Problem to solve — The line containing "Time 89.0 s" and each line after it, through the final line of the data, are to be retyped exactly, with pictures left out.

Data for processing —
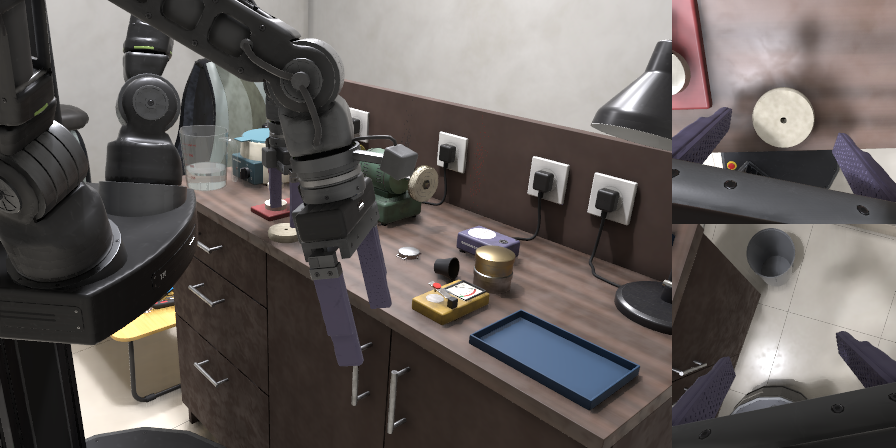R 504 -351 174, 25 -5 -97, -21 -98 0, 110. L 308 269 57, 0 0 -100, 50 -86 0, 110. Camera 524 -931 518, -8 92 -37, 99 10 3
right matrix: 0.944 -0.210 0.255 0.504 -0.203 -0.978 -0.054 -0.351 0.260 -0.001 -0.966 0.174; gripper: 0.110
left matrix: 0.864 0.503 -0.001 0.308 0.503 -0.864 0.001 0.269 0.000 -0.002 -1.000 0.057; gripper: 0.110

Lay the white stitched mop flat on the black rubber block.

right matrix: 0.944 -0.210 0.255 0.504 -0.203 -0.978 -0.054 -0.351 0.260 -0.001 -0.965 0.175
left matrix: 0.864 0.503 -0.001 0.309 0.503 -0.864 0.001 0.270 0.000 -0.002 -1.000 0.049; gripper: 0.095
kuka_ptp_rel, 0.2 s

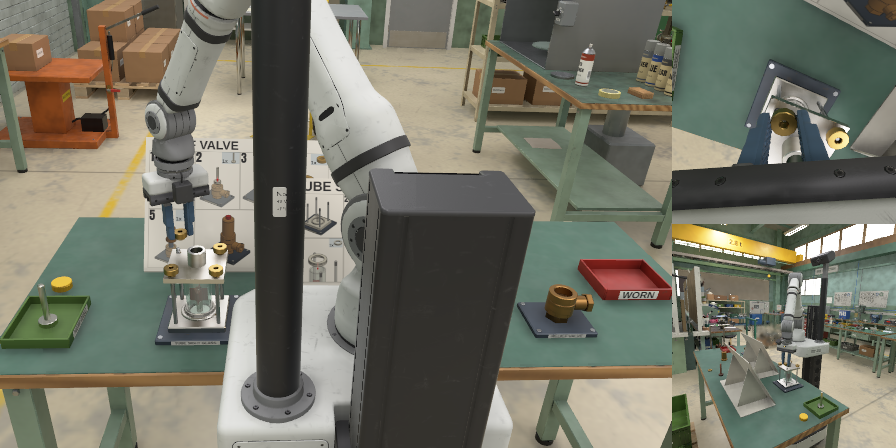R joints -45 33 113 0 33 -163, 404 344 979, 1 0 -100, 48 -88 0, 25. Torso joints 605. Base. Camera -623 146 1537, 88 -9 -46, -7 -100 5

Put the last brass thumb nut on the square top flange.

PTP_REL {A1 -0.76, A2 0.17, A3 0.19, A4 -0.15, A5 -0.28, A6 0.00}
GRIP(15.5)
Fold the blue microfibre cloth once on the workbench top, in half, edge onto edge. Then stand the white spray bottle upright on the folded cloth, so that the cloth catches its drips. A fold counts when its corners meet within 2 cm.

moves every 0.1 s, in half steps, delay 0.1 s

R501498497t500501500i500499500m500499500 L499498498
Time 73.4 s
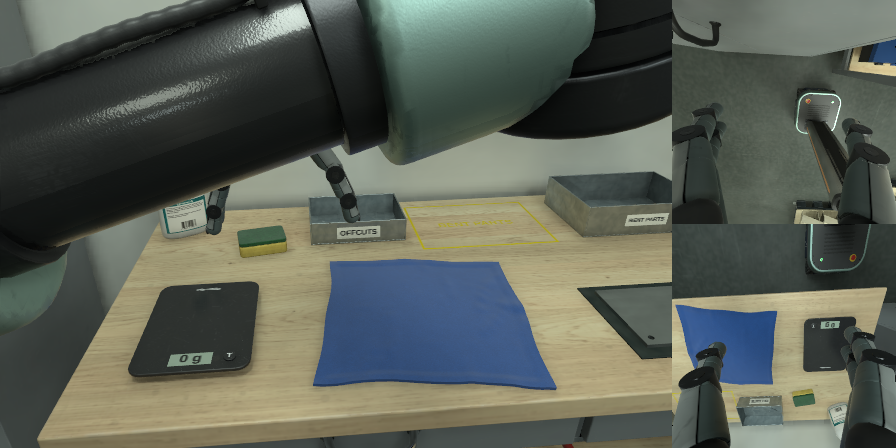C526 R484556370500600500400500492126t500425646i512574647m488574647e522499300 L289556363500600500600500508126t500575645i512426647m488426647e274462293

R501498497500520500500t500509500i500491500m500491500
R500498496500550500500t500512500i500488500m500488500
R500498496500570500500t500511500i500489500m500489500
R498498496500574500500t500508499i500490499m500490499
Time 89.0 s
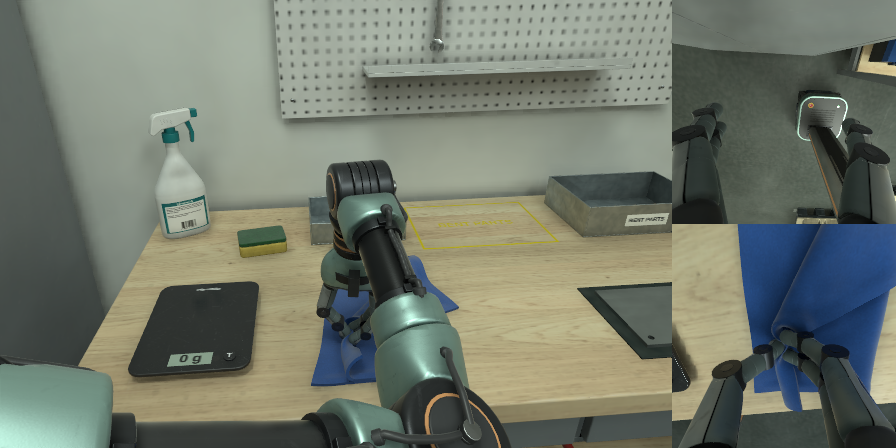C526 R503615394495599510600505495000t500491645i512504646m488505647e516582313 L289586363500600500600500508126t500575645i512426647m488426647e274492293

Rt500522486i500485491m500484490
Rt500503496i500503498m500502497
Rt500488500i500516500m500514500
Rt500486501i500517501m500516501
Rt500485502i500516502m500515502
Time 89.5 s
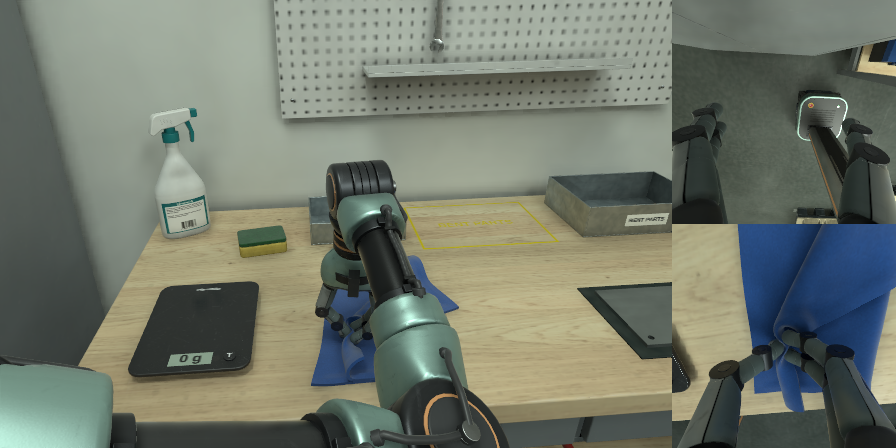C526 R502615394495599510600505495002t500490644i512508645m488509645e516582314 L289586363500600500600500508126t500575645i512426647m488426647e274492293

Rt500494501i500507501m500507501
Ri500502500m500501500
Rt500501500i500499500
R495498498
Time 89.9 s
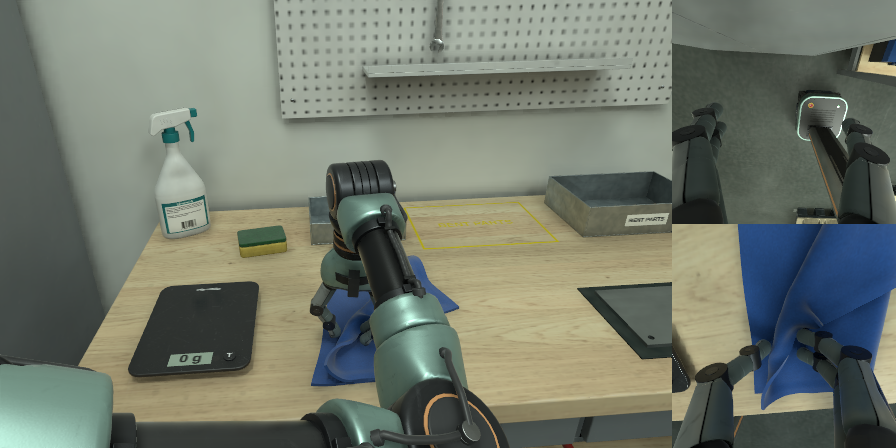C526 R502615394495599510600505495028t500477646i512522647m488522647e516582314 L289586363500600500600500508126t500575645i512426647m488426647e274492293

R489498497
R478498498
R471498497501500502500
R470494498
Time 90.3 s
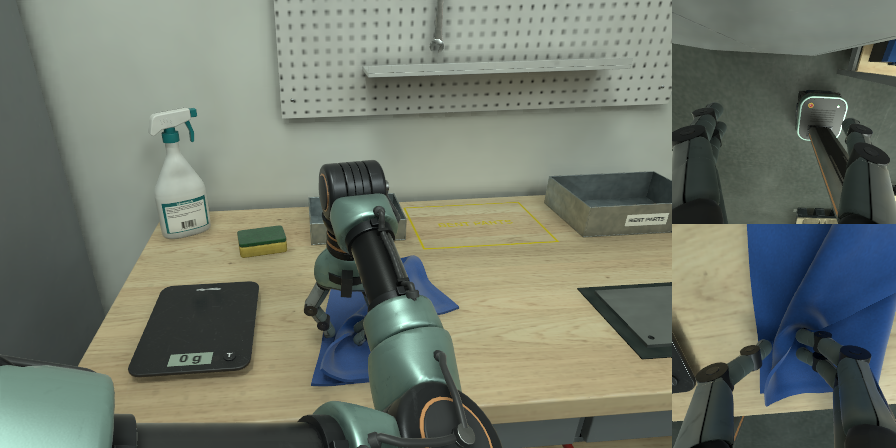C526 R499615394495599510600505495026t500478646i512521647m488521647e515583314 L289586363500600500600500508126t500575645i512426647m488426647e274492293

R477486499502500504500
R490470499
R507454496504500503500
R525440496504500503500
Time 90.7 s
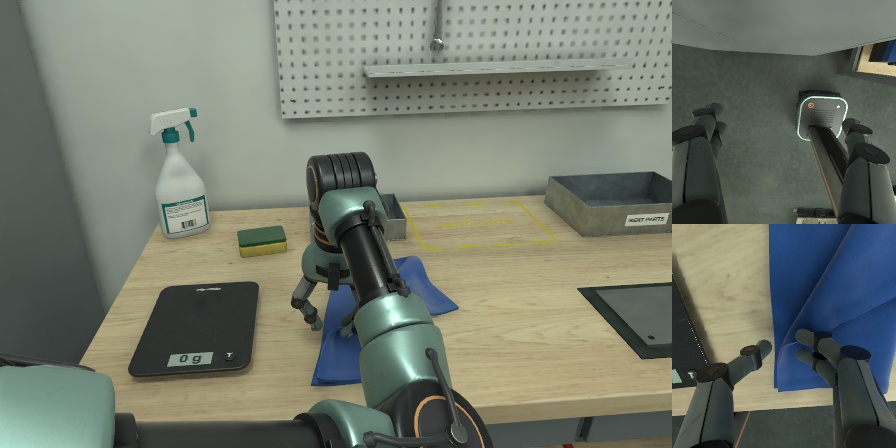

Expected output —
Time 89.0 s
C526 R503615394495599510600505495000t500491645i512504646m488505647e516582313 L289586363500600500600500508126t500575645i512426647m488426647e274492293

Rt500522486i500485491m500484490
Rt500503496i500503498m500502497
Rt500488500i500516500m500514500
Rt500486501i500517501m500516501
Rt500485502i500516502m500515502
Time 89.5 s
C526 R502615394495599510600505495002t500490644i512508645m488509645e516582314 L289586363500600500600500508126t500575645i512426647m488426647e274492293

Rt500494501i500507501m500507501
Ri500502500m500501500
Rt500501500i500499500
R495498498
Time 89.9 s
C526 R502615394495599510600505495028t500477646i512522647m488522647e516582314 L289586363500600500600500508126t500575645i512426647m488426647e274492293

R489498497
R478498498
R471498497501500502500
R470494498
Time 90.3 s
C526 R499615394495599510600505495026t500478646i512521647m488521647e515583314 L289586363500600500600500508126t500575645i512426647m488426647e274492293

R477486499502500504500
R490470499
R507454496504500503500
R525440496504500503500
Time 90.7 s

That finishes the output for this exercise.